Akhirnya! Bulan Ini, RI Diramal Lepas dari Jerat Deflasi

Meski demikian, bukan berarti daya beli masyarakat sudah pulih. Ini terlihat dari inflasi inti yang sepertinya masih melambat. Inflasi inti pada September adalah 1,86% YoY dan Oktober diperkirakan 1,82% YoY.
Pergerakan inflasi inti sering digunakan sebagai indikator daya beli. Sebab, inflasi inti berisi kelompok barang dan jasa yang harganya susah naik-turun alias persisten. Kalau harga barang dan jasa yang seperti ini sampai turun, artinya permintaan memang masih lemah.

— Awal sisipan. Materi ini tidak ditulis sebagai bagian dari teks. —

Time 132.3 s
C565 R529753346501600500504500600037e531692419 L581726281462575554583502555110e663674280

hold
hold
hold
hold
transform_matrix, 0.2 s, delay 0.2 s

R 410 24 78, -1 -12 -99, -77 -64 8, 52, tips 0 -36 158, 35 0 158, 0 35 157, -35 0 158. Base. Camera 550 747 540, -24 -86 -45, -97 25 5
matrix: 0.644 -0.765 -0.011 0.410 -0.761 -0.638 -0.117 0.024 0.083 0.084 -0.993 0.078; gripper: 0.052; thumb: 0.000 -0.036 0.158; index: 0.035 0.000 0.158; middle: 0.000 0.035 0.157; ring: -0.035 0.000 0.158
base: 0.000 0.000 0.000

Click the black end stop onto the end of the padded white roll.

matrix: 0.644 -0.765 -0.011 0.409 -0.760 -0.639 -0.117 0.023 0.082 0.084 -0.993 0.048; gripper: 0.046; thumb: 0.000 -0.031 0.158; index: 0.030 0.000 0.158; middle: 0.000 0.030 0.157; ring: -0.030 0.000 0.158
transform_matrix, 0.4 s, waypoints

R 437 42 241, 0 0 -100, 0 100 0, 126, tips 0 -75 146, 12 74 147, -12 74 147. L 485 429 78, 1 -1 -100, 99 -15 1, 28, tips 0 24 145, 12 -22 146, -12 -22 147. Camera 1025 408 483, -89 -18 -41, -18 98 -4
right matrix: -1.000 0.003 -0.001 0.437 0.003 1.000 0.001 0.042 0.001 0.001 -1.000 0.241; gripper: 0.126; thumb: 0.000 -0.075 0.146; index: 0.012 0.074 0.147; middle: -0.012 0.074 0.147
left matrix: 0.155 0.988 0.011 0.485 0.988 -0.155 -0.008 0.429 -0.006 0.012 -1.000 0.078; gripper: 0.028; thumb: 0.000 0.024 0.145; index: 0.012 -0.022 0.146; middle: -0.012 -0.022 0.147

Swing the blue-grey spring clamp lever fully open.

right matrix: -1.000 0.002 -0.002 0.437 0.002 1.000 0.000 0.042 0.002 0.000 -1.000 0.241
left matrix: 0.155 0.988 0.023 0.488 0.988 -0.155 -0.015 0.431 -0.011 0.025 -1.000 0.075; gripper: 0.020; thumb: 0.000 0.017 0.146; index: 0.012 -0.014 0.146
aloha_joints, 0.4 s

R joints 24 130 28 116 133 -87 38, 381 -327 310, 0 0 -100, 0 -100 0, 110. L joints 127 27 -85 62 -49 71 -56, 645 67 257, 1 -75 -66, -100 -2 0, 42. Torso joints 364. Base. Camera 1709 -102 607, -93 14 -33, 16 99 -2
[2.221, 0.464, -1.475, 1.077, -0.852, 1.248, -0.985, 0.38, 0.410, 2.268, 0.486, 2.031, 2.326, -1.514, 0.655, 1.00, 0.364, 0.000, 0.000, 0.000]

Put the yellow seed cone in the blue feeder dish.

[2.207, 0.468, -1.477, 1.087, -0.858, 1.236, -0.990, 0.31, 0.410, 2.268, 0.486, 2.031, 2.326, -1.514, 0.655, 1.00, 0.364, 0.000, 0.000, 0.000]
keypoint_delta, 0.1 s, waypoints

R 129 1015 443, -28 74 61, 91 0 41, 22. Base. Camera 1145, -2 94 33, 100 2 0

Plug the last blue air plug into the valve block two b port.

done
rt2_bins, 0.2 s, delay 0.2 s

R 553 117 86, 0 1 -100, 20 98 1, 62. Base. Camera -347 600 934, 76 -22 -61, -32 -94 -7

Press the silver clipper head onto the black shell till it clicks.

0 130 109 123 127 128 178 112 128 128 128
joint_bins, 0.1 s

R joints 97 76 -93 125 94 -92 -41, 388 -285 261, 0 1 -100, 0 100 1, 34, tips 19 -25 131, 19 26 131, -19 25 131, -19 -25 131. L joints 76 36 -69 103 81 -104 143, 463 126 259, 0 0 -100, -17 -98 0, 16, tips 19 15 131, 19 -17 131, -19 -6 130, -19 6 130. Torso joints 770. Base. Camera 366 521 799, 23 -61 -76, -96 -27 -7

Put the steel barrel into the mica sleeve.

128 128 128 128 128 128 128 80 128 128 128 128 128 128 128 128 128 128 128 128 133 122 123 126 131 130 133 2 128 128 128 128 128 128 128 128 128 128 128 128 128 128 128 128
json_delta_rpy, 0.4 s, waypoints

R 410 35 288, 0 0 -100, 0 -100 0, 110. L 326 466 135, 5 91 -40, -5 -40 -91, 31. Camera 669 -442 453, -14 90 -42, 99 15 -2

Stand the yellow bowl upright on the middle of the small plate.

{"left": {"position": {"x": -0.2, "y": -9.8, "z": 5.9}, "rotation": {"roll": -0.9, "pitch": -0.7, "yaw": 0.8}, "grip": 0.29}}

"Daya beli masyarakat rendah, sangat-sangat lemah. Ini ditunjukkan oleh inflasi inti yang terus menurun," kata Suhariyanto, Kepala BPS, dalam rilis data inflasi September.
Oleh karena itu, setidaknya sampai Oktober, konsumsi rumah tangga belum bisa diandalkan sebagai penyumbang pertumbuhan ekonomi. Padahal konsumsi rumah tangga adalah kontributor terbesar dalam pembentukan Produk Domestik Bruto (PDB) dari sisi pengeluaran.
Konsensus sementara yang dihimpun CNBC Indonesia memperkirakan ekonomi pada kuartal III-2020 terkontraksi (tumbuh negatif) 3,3% YoY. Jika konsumsi rumah tangga belum membaik, maka sangat mungkin kontraksi masih akan terjad pada kuartal IV-2020.
Sejumlah institusi memperkirakan PDB Indonesia membukukan kontraksi sepanjang 2020. Proyeksi Bank Dunia ada di -1,6%, bahkan bisa ke -2% dalam skenario terburuk. Sementara 'ramalan' Dana Moneter Internasional (IMF) adalah -1,5% dan Bank Pembangunan Asia (ADB) -1%.
Di satu sisi, data inflasi Oktober kemungkinan akan memberi kelegaan, setidaknya Indonesia sudah bisa lepas dari jerat deflasi. Namun di sisi lain pekerjaan belum selesai, karena sejatinya permintaan masih sangat lemah.